Theranos founder Elizabeth Holmes settles with SEC in alleged 'elaborate, years-long fraud'

"The company is pleased to be bringing this matter to a close."

Elizabeth Holmes -- the Stanford University dropout once hailed as the youngest self-made female billionaire who promised to revolutionize the health care industry -- has reached a settlement with the U.S. Securities and Exchange Commission (SEC) after the regulatory agency had charged her with "massive fraud.”

“Theranos Inc. announced today that the company and its CEO, Elizabeth Holmes, have resolved a previously disclosed investigation by the U.S. Securities and Exchange Commission (SEC) into the offer and sale of Theranos securities from 2013 to 2015,” her company said in a statement Wednesday.

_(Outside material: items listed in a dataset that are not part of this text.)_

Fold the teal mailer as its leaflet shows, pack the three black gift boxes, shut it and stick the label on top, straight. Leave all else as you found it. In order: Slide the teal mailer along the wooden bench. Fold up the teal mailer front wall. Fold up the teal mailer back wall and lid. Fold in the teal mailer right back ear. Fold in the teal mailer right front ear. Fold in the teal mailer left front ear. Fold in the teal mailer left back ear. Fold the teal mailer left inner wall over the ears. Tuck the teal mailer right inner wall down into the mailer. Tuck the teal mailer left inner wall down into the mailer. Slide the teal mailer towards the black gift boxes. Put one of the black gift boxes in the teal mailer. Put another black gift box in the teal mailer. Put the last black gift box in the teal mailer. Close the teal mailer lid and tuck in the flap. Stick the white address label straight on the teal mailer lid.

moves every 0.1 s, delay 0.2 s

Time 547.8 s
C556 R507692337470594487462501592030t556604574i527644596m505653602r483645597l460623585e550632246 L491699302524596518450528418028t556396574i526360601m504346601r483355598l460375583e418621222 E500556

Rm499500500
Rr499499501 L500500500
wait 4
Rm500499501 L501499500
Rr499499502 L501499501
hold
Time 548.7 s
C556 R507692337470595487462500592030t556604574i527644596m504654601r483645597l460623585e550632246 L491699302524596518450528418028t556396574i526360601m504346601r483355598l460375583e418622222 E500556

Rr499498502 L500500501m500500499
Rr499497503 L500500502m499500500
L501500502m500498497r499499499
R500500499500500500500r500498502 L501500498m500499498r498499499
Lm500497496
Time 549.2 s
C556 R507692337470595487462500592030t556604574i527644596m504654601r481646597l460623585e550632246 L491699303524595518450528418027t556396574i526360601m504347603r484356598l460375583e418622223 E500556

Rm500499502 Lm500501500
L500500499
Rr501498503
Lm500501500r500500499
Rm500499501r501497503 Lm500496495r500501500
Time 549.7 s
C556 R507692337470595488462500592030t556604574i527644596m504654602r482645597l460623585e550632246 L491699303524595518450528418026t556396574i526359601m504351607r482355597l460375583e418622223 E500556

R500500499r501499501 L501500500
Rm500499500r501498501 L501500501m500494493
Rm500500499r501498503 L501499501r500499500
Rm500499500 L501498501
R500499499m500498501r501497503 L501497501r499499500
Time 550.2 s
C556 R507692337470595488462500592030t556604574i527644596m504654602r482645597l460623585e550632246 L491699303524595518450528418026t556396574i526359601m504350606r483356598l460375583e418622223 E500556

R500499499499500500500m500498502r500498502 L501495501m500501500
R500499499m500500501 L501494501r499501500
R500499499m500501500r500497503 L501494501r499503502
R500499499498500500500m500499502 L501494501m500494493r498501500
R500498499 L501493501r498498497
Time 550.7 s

As part of the settlement, Holmes, 34, will pay a $500,000 fine. She has also agreed not to serve as a director or officer at any publicly traded company for the next 10 years and must return her $18.9 million shares of stock. Neither she nor Theranos has admitted any wrongdoing.

“The Theranos story is an important lesson for Silicon Valley,” Jina Choi, director of the SEC’s San Francisco regional office, said in a statement. “Innovators who seek to revolutionize and disrupt an industry must tell investors the truth about what their technology can do today, not just what they hope it might do someday.”

The SEC said in a statement, "The settlements with Theranos and Holmes are subject to court approval. Theranos and Holmes neither admitted nor denied the allegations in the SEC’s complaint.”

Theranos’ independent directors said in a statement Wednesday, “The company is pleased to be bringing this matter to a close and looks forward to advancing its technology.”

Meanwhile, the regulatory agency has filed a separate lawsuit against Balwani, 52, who left the company in 2016, saying in its statement, the “SEC will litigate its claims against Balwani in federal district court in the Northern District of California.”

It’s unclear whether the SEC will reach a settlement with Balwani but his attorney Jeffrey Coopersmith issued a statement pushing back against the allegations, saying his client “accurately represented Theranos to investors to the best of his ability. He believed in the potential and mission of the company and its technology to promote transparency and benefit people by empowering them with access to their own health care information at a low cost.”

As for Holmes, Phyllis Gardner, a Stanford professor of medicine who spoke to ABC News last summer, recalled her coming in as a 19-year-old student in search of a mentor. Gardner said she remembers Holmes as someone who "loves attention" and who "really plays up to power."

ABC News visited the Theranos headquarters in Silicon Valley last summer. The building appeared mostly empty and ABC News was asked to leave the property by a security guard.

Back then, former Theranos employee Erika Cheung recalled an environment of unprecedented secrecy.

“I have not experienced anything, anything like working at Theranos," Cheung said. “And the level of secrecy and the amount of hiding that goes on.”

She prefaced her letter by stating, "I’ve been nervous to send or even write this letter. Theranos takes confidentially and secrecy to an extreme level that has always made me scared to say anything."

Cheung's complaint was referenced in her deposition from a separate lawsuit investors brought against Theranos last year, which was settled for an undisclosed amount, despite the company’s being “confident that we would have prevailed at trial,” according to a May 2017 statement.